The first meeting with Yoon Bong-gil
Since I was six years old my parents have taken me to many Korean independent activists’ birthplaces, as they have a love for our country and the heroes such as Kim Gu and Lee Bong-chang. They struggled for the independence when Korea was under the rule of Japanese imperialism, at the beginning of the 20th century.
I was especially mesmerized by Yoon Bong-gil’s work among them, because I thought the effectiveness of his rebellion was by far the best. Korean independence movement was invigorated and began to receive financial support from the Chinese government after Yoon assassinated Shirakawa, a general of the Japanese Imperial Army, at the bombing attack. I was also impressed by his spirit of sacrifice in that he was sentenced to death only being 25 years old at that time.
Motive for writing B.K.Story
When I was a fourth grader in the elementary school, my homeroom teacher called me as “Little Yoon Bong-gil” because I showed special interest in the hero. Entering middle school, I started to collect historical records including Yoon’s own handwriting, his offsprings and acquaintances in his hometown, Yesan-gun, Chungcheongnam-do.

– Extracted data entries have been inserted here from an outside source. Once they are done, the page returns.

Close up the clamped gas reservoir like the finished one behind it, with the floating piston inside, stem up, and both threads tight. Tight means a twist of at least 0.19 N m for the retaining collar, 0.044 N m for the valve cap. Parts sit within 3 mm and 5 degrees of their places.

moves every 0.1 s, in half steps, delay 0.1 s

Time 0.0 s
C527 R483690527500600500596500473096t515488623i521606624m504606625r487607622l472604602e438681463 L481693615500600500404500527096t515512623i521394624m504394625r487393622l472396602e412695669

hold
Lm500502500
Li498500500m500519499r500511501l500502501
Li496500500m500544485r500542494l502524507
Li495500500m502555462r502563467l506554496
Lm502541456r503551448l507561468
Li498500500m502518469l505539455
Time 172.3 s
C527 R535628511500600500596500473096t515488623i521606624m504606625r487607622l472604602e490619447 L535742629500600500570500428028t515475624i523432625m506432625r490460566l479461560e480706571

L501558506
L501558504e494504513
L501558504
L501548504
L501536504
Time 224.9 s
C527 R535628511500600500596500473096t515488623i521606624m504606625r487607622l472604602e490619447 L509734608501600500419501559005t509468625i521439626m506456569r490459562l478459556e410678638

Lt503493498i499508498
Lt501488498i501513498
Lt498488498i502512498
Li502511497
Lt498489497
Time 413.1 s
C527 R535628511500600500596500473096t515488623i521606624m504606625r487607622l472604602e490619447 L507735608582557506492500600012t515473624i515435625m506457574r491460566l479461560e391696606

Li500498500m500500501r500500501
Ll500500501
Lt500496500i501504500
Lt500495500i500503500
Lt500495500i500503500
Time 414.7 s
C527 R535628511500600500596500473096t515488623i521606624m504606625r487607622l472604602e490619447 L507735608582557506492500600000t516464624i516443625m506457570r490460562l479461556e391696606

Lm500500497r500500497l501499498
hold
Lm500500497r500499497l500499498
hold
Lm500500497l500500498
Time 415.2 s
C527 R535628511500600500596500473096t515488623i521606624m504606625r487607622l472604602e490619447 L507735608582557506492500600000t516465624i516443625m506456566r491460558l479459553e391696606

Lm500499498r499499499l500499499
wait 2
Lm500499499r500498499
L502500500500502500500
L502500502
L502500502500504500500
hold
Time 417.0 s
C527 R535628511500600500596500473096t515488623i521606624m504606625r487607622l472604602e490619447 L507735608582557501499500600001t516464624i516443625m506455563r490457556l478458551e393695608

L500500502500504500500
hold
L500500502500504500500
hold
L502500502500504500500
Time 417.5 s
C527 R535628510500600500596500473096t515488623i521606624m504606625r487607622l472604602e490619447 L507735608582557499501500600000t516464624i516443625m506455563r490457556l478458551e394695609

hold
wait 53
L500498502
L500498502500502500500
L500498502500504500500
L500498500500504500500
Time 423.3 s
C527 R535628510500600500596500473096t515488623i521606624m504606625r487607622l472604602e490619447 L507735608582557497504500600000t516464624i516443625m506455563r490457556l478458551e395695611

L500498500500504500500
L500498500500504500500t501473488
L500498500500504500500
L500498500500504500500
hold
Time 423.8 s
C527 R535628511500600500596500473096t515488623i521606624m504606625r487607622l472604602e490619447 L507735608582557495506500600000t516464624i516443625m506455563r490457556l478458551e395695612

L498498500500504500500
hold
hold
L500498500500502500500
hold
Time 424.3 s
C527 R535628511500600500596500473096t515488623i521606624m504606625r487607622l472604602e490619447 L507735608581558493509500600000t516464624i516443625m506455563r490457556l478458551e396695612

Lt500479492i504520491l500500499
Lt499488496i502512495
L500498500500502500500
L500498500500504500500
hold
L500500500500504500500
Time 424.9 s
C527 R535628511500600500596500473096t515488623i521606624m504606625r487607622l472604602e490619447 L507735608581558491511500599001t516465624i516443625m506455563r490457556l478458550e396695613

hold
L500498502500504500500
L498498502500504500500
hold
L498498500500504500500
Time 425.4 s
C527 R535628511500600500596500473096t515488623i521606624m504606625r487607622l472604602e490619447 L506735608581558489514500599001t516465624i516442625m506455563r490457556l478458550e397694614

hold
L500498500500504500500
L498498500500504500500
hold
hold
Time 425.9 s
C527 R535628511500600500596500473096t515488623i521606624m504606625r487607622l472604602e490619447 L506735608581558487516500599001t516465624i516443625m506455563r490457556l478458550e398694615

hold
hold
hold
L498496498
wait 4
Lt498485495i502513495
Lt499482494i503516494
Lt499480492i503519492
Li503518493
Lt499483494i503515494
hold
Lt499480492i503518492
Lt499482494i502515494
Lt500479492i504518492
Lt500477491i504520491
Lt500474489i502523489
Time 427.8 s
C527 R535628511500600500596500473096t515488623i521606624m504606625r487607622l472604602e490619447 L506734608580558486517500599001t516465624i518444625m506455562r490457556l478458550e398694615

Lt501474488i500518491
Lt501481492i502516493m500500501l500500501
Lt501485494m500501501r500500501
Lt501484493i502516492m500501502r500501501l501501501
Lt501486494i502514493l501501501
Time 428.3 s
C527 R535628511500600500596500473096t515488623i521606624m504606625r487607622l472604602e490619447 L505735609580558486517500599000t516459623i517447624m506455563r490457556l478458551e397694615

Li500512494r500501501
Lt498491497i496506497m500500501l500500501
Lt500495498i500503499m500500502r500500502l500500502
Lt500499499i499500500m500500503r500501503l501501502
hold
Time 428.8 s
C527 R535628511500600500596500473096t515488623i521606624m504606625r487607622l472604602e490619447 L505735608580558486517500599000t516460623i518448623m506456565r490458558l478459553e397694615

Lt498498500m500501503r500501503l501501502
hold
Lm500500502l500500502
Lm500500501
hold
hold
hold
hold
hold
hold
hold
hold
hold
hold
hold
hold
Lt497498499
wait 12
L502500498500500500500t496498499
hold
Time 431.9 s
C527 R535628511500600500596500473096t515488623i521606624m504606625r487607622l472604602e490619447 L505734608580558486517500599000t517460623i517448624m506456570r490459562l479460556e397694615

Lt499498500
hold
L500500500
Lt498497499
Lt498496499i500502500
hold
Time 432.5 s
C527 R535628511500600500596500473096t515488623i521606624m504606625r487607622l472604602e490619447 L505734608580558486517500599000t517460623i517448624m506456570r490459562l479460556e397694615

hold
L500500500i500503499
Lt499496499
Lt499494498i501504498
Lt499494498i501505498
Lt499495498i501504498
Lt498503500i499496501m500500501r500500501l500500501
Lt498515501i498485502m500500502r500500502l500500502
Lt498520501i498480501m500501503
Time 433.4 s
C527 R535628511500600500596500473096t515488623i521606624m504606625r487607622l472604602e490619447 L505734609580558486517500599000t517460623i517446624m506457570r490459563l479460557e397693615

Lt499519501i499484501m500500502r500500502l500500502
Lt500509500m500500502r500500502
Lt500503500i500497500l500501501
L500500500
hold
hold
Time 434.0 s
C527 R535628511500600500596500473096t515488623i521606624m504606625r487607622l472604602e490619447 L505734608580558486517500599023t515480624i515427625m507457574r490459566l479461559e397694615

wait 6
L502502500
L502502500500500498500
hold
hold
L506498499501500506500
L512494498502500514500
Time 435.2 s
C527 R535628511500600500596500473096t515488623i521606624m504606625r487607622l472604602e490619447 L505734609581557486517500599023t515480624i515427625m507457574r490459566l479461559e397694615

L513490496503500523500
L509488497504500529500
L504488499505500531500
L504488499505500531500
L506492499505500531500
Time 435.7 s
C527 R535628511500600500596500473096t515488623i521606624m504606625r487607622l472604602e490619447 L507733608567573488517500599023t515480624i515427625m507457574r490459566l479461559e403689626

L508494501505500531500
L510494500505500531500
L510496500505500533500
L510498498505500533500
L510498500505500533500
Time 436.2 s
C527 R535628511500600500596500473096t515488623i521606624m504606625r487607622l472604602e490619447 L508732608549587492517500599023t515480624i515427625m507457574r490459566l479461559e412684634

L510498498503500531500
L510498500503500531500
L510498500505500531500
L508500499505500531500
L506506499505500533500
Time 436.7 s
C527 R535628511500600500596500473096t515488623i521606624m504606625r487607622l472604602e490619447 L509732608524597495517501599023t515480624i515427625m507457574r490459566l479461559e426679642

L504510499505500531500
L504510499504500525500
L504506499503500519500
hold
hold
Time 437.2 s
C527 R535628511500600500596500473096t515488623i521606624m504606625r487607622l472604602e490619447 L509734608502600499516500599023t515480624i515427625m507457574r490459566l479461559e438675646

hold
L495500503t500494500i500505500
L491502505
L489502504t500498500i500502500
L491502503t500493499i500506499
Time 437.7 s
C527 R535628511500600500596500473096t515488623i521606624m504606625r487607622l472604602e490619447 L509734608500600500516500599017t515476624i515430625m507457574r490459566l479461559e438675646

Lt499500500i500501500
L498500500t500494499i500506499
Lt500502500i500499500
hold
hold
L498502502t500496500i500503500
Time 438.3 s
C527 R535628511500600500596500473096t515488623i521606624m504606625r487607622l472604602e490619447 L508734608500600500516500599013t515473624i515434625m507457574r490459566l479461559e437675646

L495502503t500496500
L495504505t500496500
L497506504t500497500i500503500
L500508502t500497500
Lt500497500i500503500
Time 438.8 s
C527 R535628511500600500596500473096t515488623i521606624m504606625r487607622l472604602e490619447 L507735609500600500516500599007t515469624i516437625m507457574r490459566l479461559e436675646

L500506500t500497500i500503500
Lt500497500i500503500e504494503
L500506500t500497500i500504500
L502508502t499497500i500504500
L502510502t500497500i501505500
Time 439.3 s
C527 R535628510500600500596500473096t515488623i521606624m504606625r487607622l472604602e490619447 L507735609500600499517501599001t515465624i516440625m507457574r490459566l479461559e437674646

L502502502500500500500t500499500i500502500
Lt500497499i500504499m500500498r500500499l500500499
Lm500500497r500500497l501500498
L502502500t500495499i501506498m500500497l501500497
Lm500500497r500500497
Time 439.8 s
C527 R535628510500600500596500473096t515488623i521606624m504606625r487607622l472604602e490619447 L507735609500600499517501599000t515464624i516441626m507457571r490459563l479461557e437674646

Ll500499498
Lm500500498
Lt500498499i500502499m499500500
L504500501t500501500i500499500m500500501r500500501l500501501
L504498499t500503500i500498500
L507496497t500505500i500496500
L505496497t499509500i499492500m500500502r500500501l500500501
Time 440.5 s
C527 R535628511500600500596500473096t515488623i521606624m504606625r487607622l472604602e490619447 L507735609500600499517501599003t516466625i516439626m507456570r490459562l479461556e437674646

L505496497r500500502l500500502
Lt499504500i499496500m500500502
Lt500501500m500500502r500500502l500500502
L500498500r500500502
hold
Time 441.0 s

It was April 2007 when I decided to write a biography of Yoon Bong-gil for myself. I went to a bookstore to buy a kid in my neighborhood Yoon’s biography, but I found over 20 errors in each book introducing Yoon Bong-gil’s life. For nine months, I compared them with my documents and corrected the errors according to the testimonies from other independent activists and the archives of Chinese and Japanese government.
Errors and the facts newly discovered
I found 153 errors and 20 new facts in total while writing the book. All biographies of Yoon ever published explain that he kept silent when arrested by the Japanese policemen. However, in fact, he confused the Japanese government by stating incorrectly that his independence movement was supported by Lee Chun-san, an imaginary person. Thus, he could gain some time for other fellows to escape secretly.
Through my research, I also found some new aspects of Yoon as a labor activiest and a rural activist. He won the reputation of protecting Korean laborers’ right in Shanghai. In his hometown, he was an enthusiastic leader of enlightenment for farmers, believing the farm was “life warehouse”.
As the future leaders of Korea, Yonseians should take the leading role toward making the country worth devoting and sacrificing. Patriotism must not be undervalued by coercion or blind love. It can be instilled into the hearts of people only when the country compensate well enough for the sacrifice like Yoon Bong-gil’s feat. However, Korean leaders today are very poor at dealing with their people and fail to arouse patriotism from them. Therefore, I hope Yonseians do not repeat such mistakes when they lead Korea in the future. I also hope there will be a constant effort to reveal many unknown but great independence activists who have not been treated fairly.